The trend provides a smoothed version of the seasonally adjusted line by eliminating small fluctuations.

2. Change between Quarters

Suppose we are interested in the change in clothing sales between the 3rd and 4th quarters of the year 2000.

2a. Indicate on Graph

Visually indicate these times on the plot from Task 1, using the function abline().

Code
#repeat plot with legend
plot(clothing$Year_No,clothing$Actual_Sales,type="l",xlab="Year",
ylab="Clothing sales (Million $)",main="Quarterly Clothing Sales",col="deeppink3",lwd=2)
lines(clothing$Year_No,clothing$Seasonal_Adjusted,col="goldenrod2",lwd=2)
lines(clothing$Year_No,clothing$Trend,col="green2",lwd=2)
legend("topleft",c("Actual","Seasonally Adjusted","Trend"),lwd=2,
      col=c("deeppink3","goldenrod2","green2"))

#add lines, v=c() gives vector of vertical lines, lty=3 makes line dashed
abline(v=c(2000.50,2000.75),lty=3)
Code
#repeat plot with legend
plot(clothing$Year_No,clothing$Actual_Sales,type="l",xlab="Year",
ylab="Clothing sales (Million $)",main="Quarterly Clothing Sales",col="deeppink3",lwd=2)
lines(clothing$Year_No,clothing$Seasonal_Adjusted,col="goldenrod2",lwd=2)
lines(clothing$Year_No,clothing$Trend,col="green2",lwd=2)
legend("topleft",c("Actual","Seasonally Adjusted","Trend"),lwd=2,
      col=c("deeppink3","goldenrod2","green2"))

#add lines, v=c() gives vector of vertical lines, lty=3 makes line dashed
abline(v=c(2000.50,2000.75),lty=3)

We can see that there is a large change in the raw data between the 3rd and 4th quarters of 2000, but this is mostly due to seasonal cycles and corresponds to only a slight increase in seasonally adjusted values or trend.

2b.
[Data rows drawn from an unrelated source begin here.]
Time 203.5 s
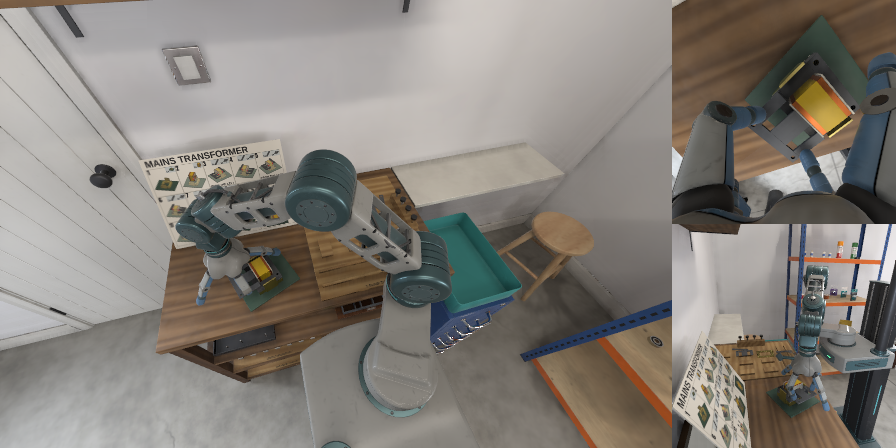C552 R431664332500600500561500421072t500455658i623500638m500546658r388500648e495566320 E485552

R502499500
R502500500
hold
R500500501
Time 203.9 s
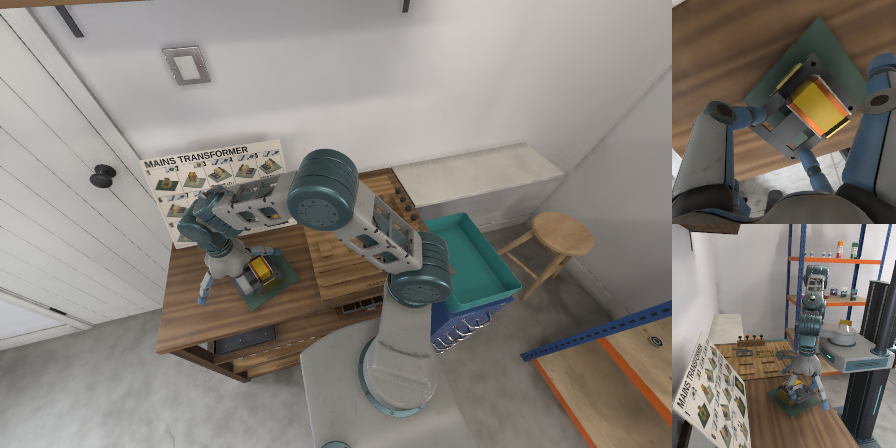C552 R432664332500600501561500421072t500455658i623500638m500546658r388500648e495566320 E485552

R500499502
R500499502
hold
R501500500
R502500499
Subsetting

To carry out a numerical comparison between sales in 2000 we need to extract the the relevant values from the data frame.

Important Information

Use[] brackets to subset an object. We want the rows of the clothing data frame where Year_No is equal to 2000.50 (3rd quarter) or 2000.75 (4th quarter).

Try this using the subsetting techniques you have learnt in other lessons, a solution is available by un-hiding the code chunk. .

Code
#subset relevant rows of clothing data frame. | indicates OR
clothing[clothing$Year_No==2000.50|clothing$Year_No==2000.75,]
Code
#subset relevant rows of clothing data frame. | indicates OR
clothing[clothing$Year_No==2000.50|clothing$Year_No==2000.75,]
# A tibble: 2 × 6
   Year Quarter Year_No Actual_Sales Seasonal_Adjusted Trend
  <dbl>   <dbl>   <dbl>        <dbl>             <dbl> <dbl>
1  2000       3   2000.         385.              404.  402.
2  2000       4   2001.         453.              410.  410.

2c. Numerical Comparison

Calculate the percentage change in Actual_Sales between 2000.50 and 2000.75. Compare this to the percentage change in Seasonal_Adjusted sales.

Why is the Seasonal_Adjusted a more reliable measure of comparison if we are interested in a meaningful increase/decrease in sales?

These calculations can be performed by hand or in R.

Code
#actual sales increase
((453.4307-384.5818)/384.5818)*100

#seasonally adjusted increase
((409.6261-404.0889)/404.0889)*100
Code
#actual sales increase
((453.4307-384.5818)/384.5818)*100
[1] 17.90228
Code
#seasonally adjusted increase
((409.6261-404.0889)/404.0889)*100
[1] 1.370293

The percentage change in actual sales is 17.9%, while the seasonally adjusted increase is only 1.4%.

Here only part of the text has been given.